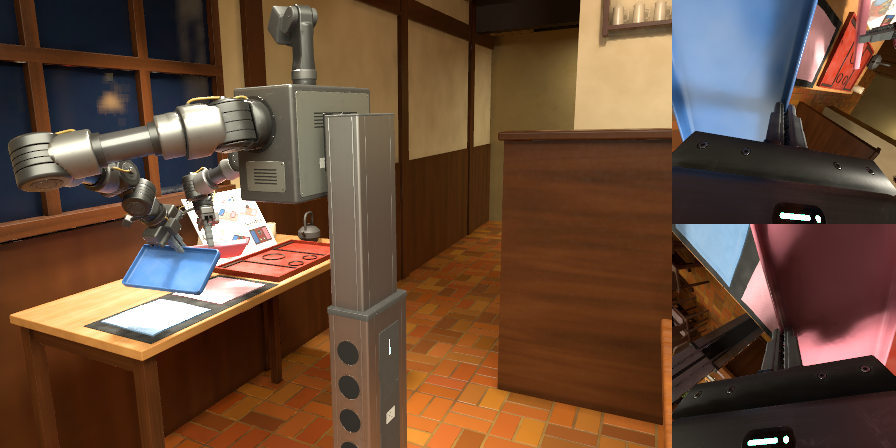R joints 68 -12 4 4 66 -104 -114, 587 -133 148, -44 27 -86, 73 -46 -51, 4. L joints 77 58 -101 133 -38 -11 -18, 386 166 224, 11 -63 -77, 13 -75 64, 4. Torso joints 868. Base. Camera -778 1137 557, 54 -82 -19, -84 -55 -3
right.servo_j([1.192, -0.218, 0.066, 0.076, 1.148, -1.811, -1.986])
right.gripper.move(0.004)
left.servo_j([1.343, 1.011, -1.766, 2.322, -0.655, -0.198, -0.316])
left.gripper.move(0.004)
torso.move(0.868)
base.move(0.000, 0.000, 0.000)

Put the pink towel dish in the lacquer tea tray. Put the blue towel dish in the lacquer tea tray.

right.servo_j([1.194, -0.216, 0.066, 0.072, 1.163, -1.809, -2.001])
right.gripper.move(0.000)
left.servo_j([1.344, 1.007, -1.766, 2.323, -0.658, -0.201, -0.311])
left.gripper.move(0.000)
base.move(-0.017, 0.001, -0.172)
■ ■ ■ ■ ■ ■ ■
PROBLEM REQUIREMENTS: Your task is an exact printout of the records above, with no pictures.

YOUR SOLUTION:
R joints 68 -12 4 4 66 -104 -114, 587 -133 148, -44 27 -86, 73 -46 -51, 4. L joints 77 58 -101 133 -38 -11 -18, 386 166 224, 11 -63 -77, 13 -75 64, 4. Torso joints 868. Base. Camera -778 1137 557, 54 -82 -19, -84 -55 -3
right.servo_j([1.192, -0.218, 0.066, 0.076, 1.148, -1.811, -1.986])
right.gripper.move(0.004)
left.servo_j([1.343, 1.011, -1.766, 2.322, -0.655, -0.198, -0.316])
left.gripper.move(0.004)
torso.move(0.868)
base.move(0.000, 0.000, 0.000)

Put the pink towel dish in the lacquer tea tray. Put the blue towel dish in the lacquer tea tray.

right.servo_j([1.194, -0.216, 0.066, 0.072, 1.163, -1.809, -2.001])
right.gripper.move(0.000)
left.servo_j([1.344, 1.007, -1.766, 2.323, -0.658, -0.201, -0.311])
left.gripper.move(0.000)
base.move(-0.017, 0.001, -0.172)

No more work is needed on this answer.